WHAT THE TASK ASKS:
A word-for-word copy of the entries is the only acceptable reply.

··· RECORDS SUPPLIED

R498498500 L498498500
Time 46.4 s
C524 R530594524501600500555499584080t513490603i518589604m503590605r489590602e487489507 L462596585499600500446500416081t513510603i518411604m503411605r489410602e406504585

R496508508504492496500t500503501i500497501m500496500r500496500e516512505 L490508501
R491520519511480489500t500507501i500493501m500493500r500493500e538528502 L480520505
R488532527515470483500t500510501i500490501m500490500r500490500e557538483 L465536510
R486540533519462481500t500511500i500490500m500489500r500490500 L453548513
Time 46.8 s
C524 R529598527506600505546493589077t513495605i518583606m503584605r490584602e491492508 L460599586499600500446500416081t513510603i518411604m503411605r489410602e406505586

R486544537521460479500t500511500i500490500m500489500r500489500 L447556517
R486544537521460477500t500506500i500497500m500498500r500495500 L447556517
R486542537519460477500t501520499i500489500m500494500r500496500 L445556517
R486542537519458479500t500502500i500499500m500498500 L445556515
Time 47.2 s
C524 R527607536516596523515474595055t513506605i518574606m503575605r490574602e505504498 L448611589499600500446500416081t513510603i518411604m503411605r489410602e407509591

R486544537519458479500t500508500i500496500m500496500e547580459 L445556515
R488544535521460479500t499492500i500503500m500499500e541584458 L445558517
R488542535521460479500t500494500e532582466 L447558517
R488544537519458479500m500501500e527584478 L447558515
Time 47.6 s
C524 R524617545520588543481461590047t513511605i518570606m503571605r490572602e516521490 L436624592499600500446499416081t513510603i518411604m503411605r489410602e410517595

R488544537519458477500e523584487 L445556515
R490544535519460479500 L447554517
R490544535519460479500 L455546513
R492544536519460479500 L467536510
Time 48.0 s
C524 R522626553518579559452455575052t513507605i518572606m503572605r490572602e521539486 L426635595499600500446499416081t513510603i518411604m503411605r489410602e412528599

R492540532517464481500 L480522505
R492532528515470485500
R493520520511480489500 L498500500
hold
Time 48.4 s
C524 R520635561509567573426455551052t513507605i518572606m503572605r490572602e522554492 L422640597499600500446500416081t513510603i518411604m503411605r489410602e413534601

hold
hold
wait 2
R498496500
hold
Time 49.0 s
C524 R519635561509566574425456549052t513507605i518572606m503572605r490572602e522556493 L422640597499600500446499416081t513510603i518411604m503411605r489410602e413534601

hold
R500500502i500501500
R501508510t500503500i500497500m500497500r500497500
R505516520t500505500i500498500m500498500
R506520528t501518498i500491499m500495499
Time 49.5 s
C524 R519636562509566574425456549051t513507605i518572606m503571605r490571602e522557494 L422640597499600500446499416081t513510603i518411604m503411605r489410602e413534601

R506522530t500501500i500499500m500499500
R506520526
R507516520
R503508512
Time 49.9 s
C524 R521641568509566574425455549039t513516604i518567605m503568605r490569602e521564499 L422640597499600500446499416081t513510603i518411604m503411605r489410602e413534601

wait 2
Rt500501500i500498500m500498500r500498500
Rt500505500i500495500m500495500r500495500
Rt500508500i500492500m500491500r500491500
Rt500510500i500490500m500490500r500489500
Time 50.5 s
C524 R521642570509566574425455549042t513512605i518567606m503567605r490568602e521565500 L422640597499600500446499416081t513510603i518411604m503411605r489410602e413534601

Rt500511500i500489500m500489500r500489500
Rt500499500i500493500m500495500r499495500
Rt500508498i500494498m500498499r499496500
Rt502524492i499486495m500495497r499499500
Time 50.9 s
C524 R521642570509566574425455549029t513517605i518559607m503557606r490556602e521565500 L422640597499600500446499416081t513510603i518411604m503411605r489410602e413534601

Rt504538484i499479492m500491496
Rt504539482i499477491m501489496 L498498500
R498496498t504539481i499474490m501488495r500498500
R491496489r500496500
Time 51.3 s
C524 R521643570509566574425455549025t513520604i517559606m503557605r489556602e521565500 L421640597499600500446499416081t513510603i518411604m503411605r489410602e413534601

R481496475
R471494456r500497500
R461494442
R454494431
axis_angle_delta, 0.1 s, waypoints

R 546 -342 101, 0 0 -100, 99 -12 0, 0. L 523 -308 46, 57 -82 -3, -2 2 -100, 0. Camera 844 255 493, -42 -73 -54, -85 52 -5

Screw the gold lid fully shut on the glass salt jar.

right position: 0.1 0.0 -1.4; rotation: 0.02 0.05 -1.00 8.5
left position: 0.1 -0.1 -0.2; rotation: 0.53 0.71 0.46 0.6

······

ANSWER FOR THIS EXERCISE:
R498498500 L498498500
Time 46.4 s
C524 R530594524501600500555499584080t513490603i518589604m503590605r489590602e487489507 L462596585499600500446500416081t513510603i518411604m503411605r489410602e406504585

R496508508504492496500t500503501i500497501m500496500r500496500e516512505 L490508501
R491520519511480489500t500507501i500493501m500493500r500493500e538528502 L480520505
R488532527515470483500t500510501i500490501m500490500r500490500e557538483 L465536510
R486540533519462481500t500511500i500490500m500489500r500490500 L453548513
Time 46.8 s
C524 R529598527506600505546493589077t513495605i518583606m503584605r490584602e491492508 L460599586499600500446500416081t513510603i518411604m503411605r489410602e406505586

R486544537521460479500t500511500i500490500m500489500r500489500 L447556517
R486544537521460477500t500506500i500497500m500498500r500495500 L447556517
R486542537519460477500t501520499i500489500m500494500r500496500 L445556517
R486542537519458479500t500502500i500499500m500498500 L445556515
Time 47.2 s
C524 R527607536516596523515474595055t513506605i518574606m503575605r490574602e505504498 L448611589499600500446500416081t513510603i518411604m503411605r489410602e407509591

R486544537519458479500t500508500i500496500m500496500e547580459 L445556515
R488544535521460479500t499492500i500503500m500499500e541584458 L445558517
R488542535521460479500t500494500e532582466 L447558517
R488544537519458479500m500501500e527584478 L447558515
Time 47.6 s
C524 R524617545520588543481461590047t513511605i518570606m503571605r490572602e516521490 L436624592499600500446499416081t513510603i518411604m503411605r489410602e410517595

R488544537519458477500e523584487 L445556515
R490544535519460479500 L447554517
R490544535519460479500 L455546513
R492544536519460479500 L467536510
Time 48.0 s
C524 R522626553518579559452455575052t513507605i518572606m503572605r490572602e521539486 L426635595499600500446499416081t513510603i518411604m503411605r489410602e412528599

R492540532517464481500 L480522505
R492532528515470485500
R493520520511480489500 L498500500
hold
Time 48.4 s
C524 R520635561509567573426455551052t513507605i518572606m503572605r490572602e522554492 L422640597499600500446500416081t513510603i518411604m503411605r489410602e413534601

hold
hold
wait 2
R498496500
hold
Time 49.0 s
C524 R519635561509566574425456549052t513507605i518572606m503572605r490572602e522556493 L422640597499600500446499416081t513510603i518411604m503411605r489410602e413534601

hold
R500500502i500501500
R501508510t500503500i500497500m500497500r500497500
R505516520t500505500i500498500m500498500
R506520528t501518498i500491499m500495499
Time 49.5 s
C524 R519636562509566574425456549051t513507605i518572606m503571605r490571602e522557494 L422640597499600500446499416081t513510603i518411604m503411605r489410602e413534601

R506522530t500501500i500499500m500499500
R506520526
R507516520
R503508512
Time 49.9 s
C524 R521641568509566574425455549039t513516604i518567605m503568605r490569602e521564499 L422640597499600500446499416081t513510603i518411604m503411605r489410602e413534601

wait 2
Rt500501500i500498500m500498500r500498500
Rt500505500i500495500m500495500r500495500
Rt500508500i500492500m500491500r500491500
Rt500510500i500490500m500490500r500489500
Time 50.5 s
C524 R521642570509566574425455549042t513512605i518567606m503567605r490568602e521565500 L422640597499600500446499416081t513510603i518411604m503411605r489410602e413534601

Rt500511500i500489500m500489500r500489500
Rt500499500i500493500m500495500r499495500
Rt500508498i500494498m500498499r499496500
Rt502524492i499486495m500495497r499499500
Time 50.9 s
C524 R521642570509566574425455549029t513517605i518559607m503557606r490556602e521565500 L422640597499600500446499416081t513510603i518411604m503411605r489410602e413534601

Rt504538484i499479492m500491496
Rt504539482i499477491m501489496 L498498500
R498496498t504539481i499474490m501488495r500498500
R491496489r500496500
Time 51.3 s
C524 R521643570509566574425455549025t513520604i517559606m503557605r489556602e521565500 L421640597499600500446499416081t513510603i518411604m503411605r489410602e413534601

R481496475
R471494456r500497500
R461494442
R454494431
axis_angle_delta, 0.1 s, waypoints

R 546 -342 101, 0 0 -100, 99 -12 0, 0. L 523 -308 46, 57 -82 -3, -2 2 -100, 0. Camera 844 255 493, -42 -73 -54, -85 52 -5

Screw the gold lid fully shut on the glass salt jar.

right position: 0.1 0.0 -1.4; rotation: 0.02 0.05 -1.00 8.5
left position: 0.1 -0.1 -0.2; rotation: 0.53 0.71 0.46 0.6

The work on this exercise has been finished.